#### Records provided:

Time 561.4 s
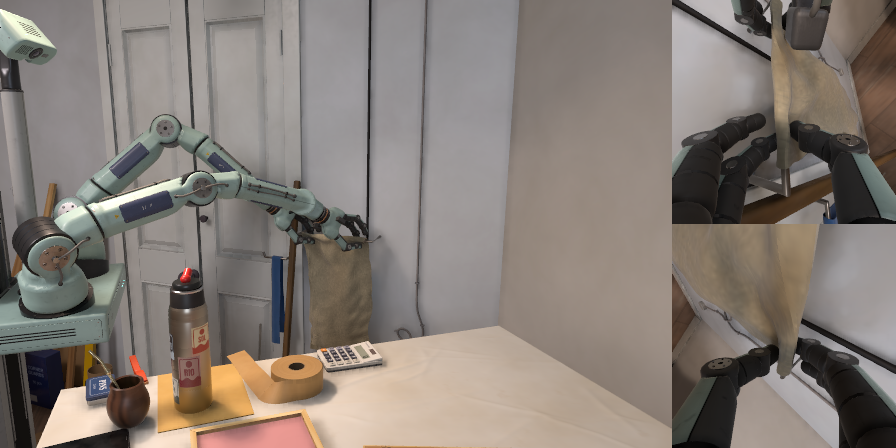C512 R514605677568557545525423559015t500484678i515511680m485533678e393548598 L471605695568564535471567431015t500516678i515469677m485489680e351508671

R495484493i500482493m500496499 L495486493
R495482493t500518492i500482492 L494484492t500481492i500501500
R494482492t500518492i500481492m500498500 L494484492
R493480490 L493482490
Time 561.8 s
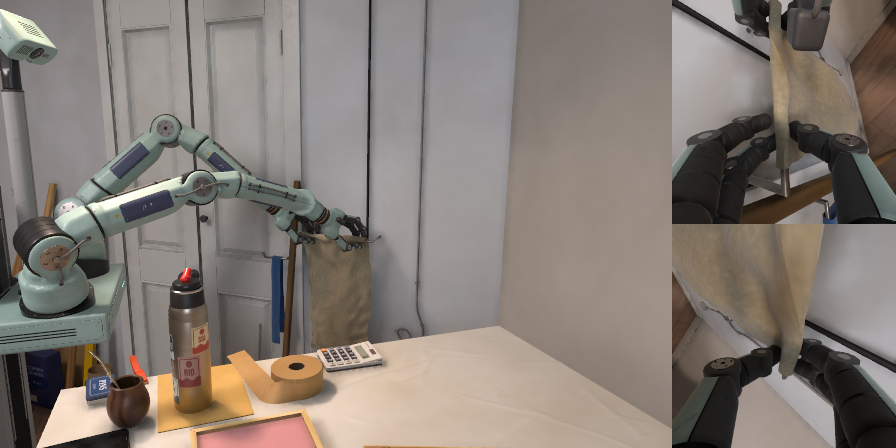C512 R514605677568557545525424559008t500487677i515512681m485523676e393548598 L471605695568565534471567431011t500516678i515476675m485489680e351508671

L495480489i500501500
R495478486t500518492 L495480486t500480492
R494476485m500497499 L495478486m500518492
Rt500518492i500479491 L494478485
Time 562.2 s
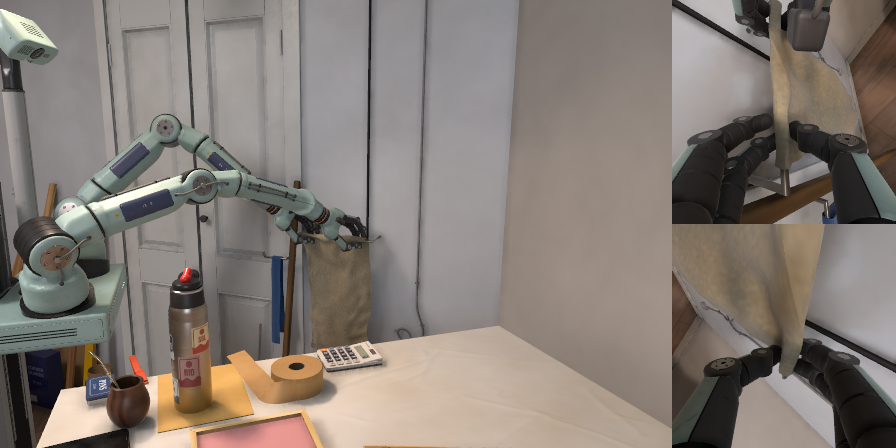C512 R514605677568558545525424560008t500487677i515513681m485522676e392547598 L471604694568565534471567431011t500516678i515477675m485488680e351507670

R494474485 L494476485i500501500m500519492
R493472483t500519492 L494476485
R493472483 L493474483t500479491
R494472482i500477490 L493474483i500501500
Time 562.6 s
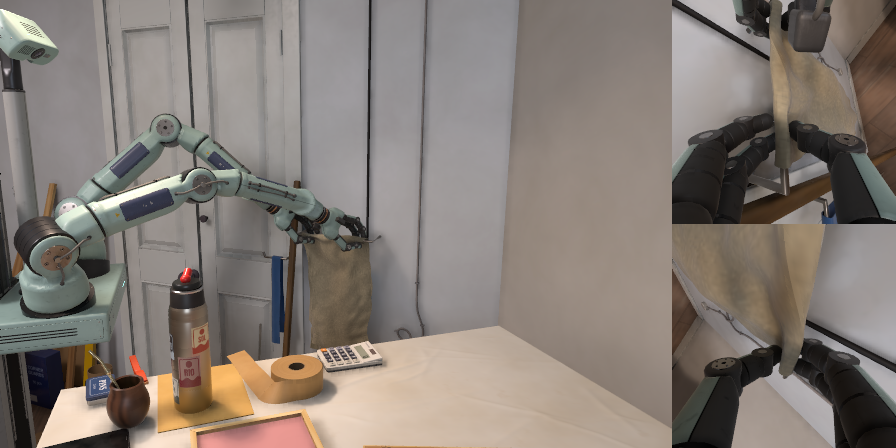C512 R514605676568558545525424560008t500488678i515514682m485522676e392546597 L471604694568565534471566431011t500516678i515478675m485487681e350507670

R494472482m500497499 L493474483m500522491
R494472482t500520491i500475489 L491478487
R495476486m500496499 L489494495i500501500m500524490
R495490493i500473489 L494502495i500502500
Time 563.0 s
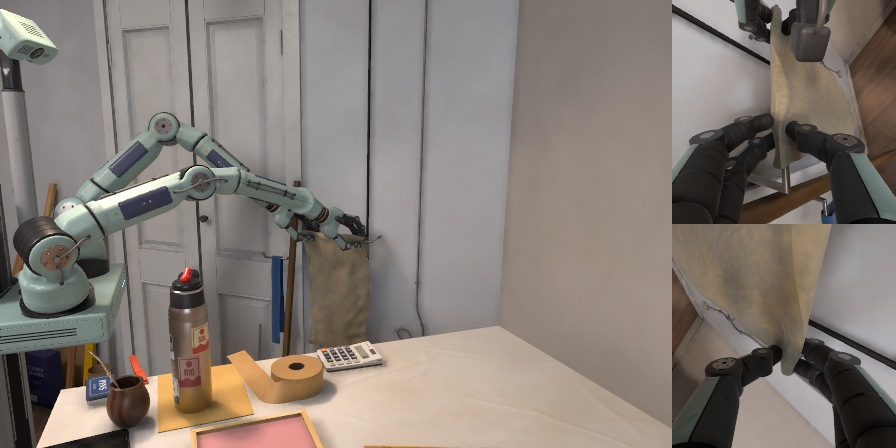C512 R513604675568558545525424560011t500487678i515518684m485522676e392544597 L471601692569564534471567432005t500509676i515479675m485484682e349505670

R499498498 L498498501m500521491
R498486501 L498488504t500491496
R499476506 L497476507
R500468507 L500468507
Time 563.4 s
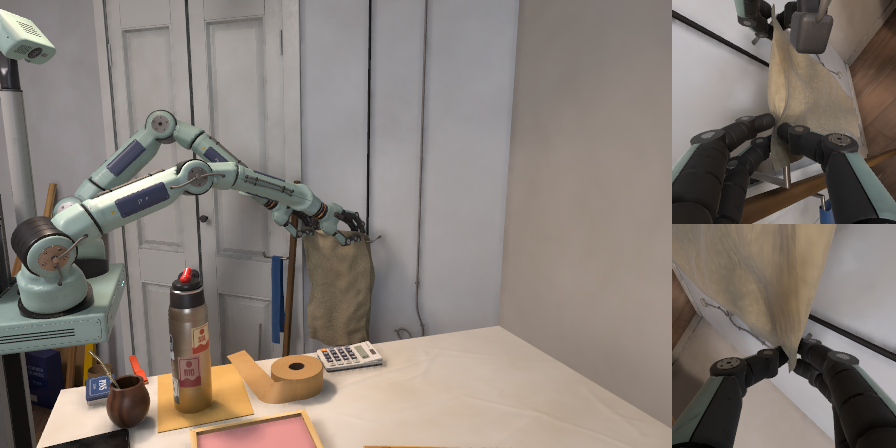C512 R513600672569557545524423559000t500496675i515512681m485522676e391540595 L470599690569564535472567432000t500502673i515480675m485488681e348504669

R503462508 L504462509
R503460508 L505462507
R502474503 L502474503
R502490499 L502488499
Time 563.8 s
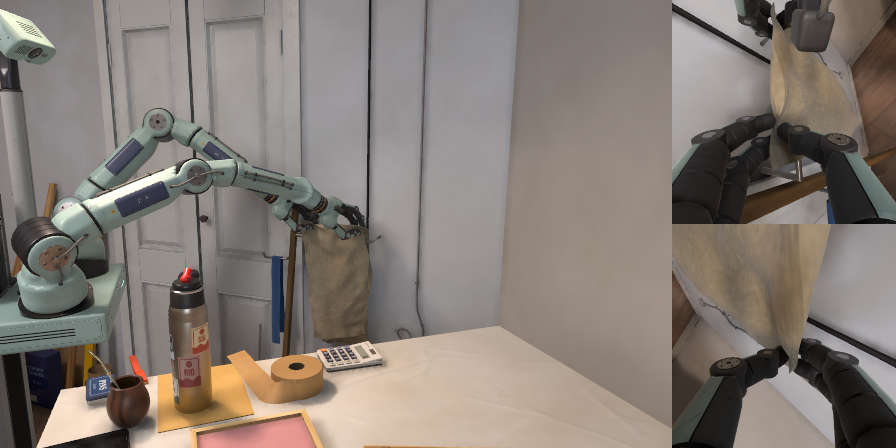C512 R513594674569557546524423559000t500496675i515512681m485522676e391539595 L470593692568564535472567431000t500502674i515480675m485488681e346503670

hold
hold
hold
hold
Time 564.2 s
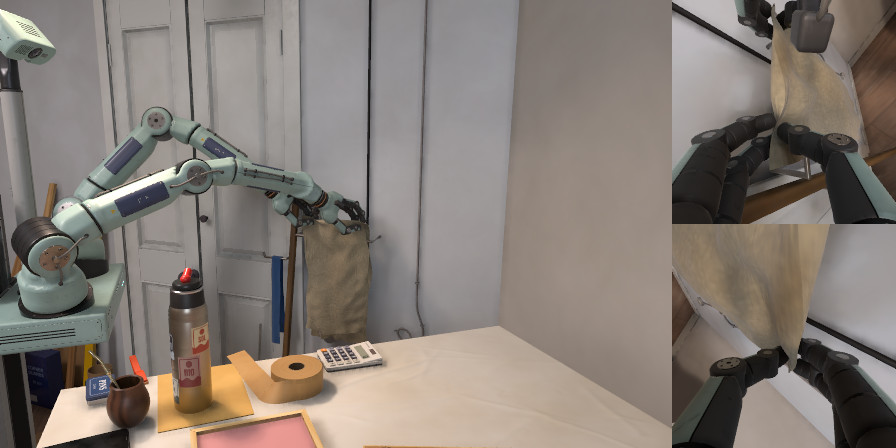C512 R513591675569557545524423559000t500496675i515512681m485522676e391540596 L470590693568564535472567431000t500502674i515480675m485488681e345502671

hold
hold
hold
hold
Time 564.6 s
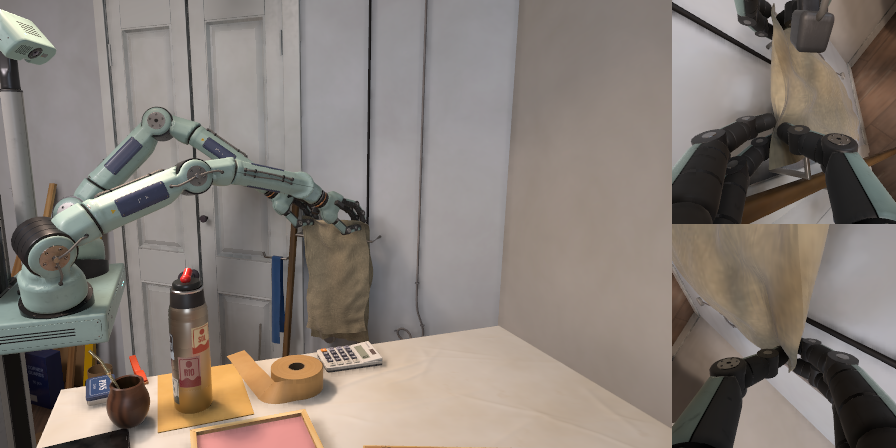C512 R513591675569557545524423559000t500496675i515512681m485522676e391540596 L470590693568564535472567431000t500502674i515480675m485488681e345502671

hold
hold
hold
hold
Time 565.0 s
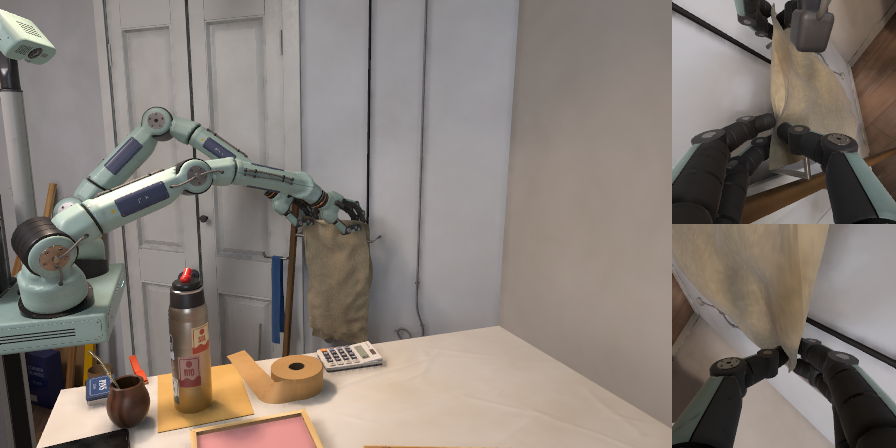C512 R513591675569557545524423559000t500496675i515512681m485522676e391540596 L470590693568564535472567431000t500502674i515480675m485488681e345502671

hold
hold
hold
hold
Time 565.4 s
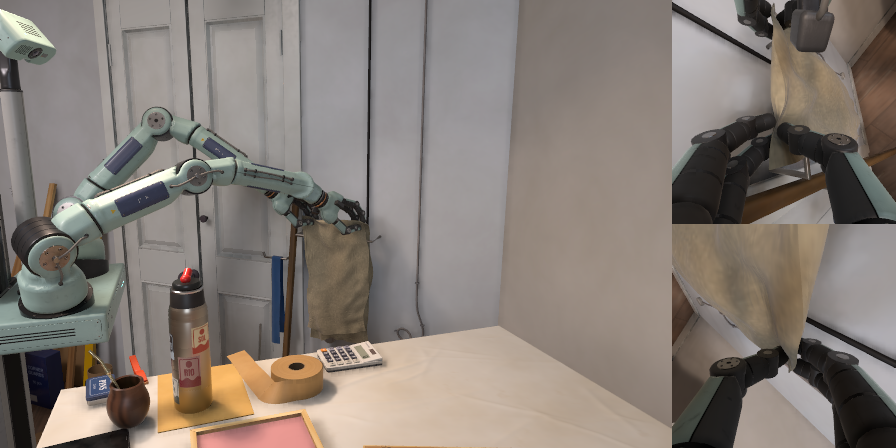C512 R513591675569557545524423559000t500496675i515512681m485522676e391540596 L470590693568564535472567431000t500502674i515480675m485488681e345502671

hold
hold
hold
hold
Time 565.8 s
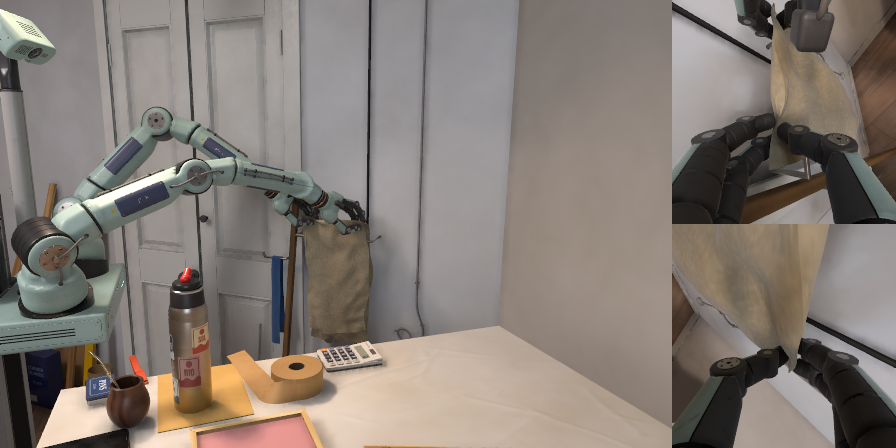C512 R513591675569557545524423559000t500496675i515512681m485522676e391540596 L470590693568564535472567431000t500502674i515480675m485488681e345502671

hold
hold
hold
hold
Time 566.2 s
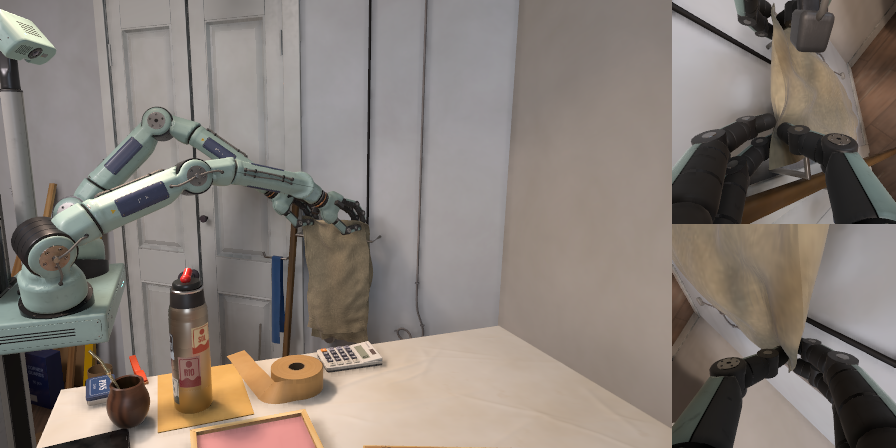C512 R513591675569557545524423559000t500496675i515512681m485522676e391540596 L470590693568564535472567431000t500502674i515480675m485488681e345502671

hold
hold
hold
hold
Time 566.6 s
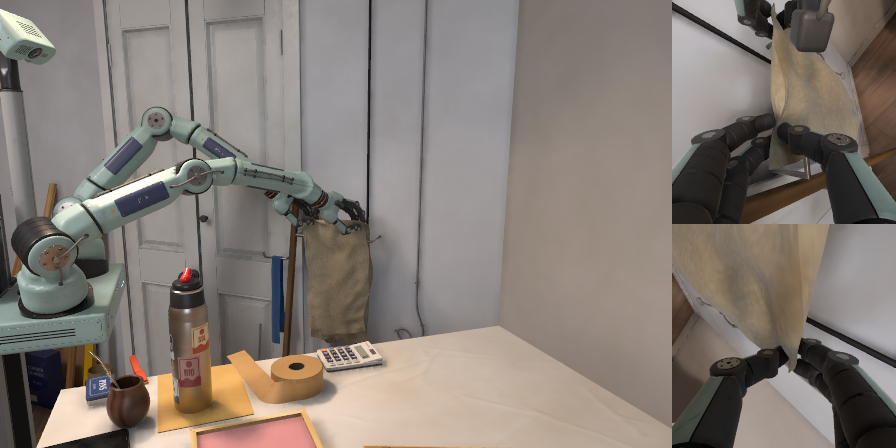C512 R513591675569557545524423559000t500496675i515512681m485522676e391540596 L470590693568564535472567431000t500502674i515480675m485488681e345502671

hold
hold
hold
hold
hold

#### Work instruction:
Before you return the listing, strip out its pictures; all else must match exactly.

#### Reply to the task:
Time 561.4 s
C512 R514605677568557545525423559015t500484678i515511680m485533678e393548598 L471605695568564535471567431015t500516678i515469677m485489680e351508671

R495484493i500482493m500496499 L495486493
R495482493t500518492i500482492 L494484492t500481492i500501500
R494482492t500518492i500481492m500498500 L494484492
R493480490 L493482490
Time 561.8 s
C512 R514605677568557545525424559008t500487677i515512681m485523676e393548598 L471605695568565534471567431011t500516678i515476675m485489680e351508671

L495480489i500501500
R495478486t500518492 L495480486t500480492
R494476485m500497499 L495478486m500518492
Rt500518492i500479491 L494478485
Time 562.2 s
C512 R514605677568558545525424560008t500487677i515513681m485522676e392547598 L471604694568565534471567431011t500516678i515477675m485488680e351507670

R494474485 L494476485i500501500m500519492
R493472483t500519492 L494476485
R493472483 L493474483t500479491
R494472482i500477490 L493474483i500501500
Time 562.6 s
C512 R514605676568558545525424560008t500488678i515514682m485522676e392546597 L471604694568565534471566431011t500516678i515478675m485487681e350507670

R494472482m500497499 L493474483m500522491
R494472482t500520491i500475489 L491478487
R495476486m500496499 L489494495i500501500m500524490
R495490493i500473489 L494502495i500502500
Time 563.0 s
C512 R513604675568558545525424560011t500487678i515518684m485522676e392544597 L471601692569564534471567432005t500509676i515479675m485484682e349505670

R499498498 L498498501m500521491
R498486501 L498488504t500491496
R499476506 L497476507
R500468507 L500468507
Time 563.4 s
C512 R513600672569557545524423559000t500496675i515512681m485522676e391540595 L470599690569564535472567432000t500502673i515480675m485488681e348504669

R503462508 L504462509
R503460508 L505462507
R502474503 L502474503
R502490499 L502488499
Time 563.8 s
C512 R513594674569557546524423559000t500496675i515512681m485522676e391539595 L470593692568564535472567431000t500502674i515480675m485488681e346503670

hold
hold
hold
hold
Time 564.2 s
C512 R513591675569557545524423559000t500496675i515512681m485522676e391540596 L470590693568564535472567431000t500502674i515480675m485488681e345502671

hold
hold
hold
hold
Time 564.6 s
C512 R513591675569557545524423559000t500496675i515512681m485522676e391540596 L470590693568564535472567431000t500502674i515480675m485488681e345502671

hold
hold
hold
hold
Time 565.0 s
C512 R513591675569557545524423559000t500496675i515512681m485522676e391540596 L470590693568564535472567431000t500502674i515480675m485488681e345502671

hold
hold
hold
hold
Time 565.4 s
C512 R513591675569557545524423559000t500496675i515512681m485522676e391540596 L470590693568564535472567431000t500502674i515480675m485488681e345502671

hold
hold
hold
hold
Time 565.8 s
C512 R513591675569557545524423559000t500496675i515512681m485522676e391540596 L470590693568564535472567431000t500502674i515480675m485488681e345502671

hold
hold
hold
hold
Time 566.2 s
C512 R513591675569557545524423559000t500496675i515512681m485522676e391540596 L470590693568564535472567431000t500502674i515480675m485488681e345502671

hold
hold
hold
hold
Time 566.6 s
C512 R513591675569557545524423559000t500496675i515512681m485522676e391540596 L470590693568564535472567431000t500502674i515480675m485488681e345502671

hold
hold
hold
hold
hold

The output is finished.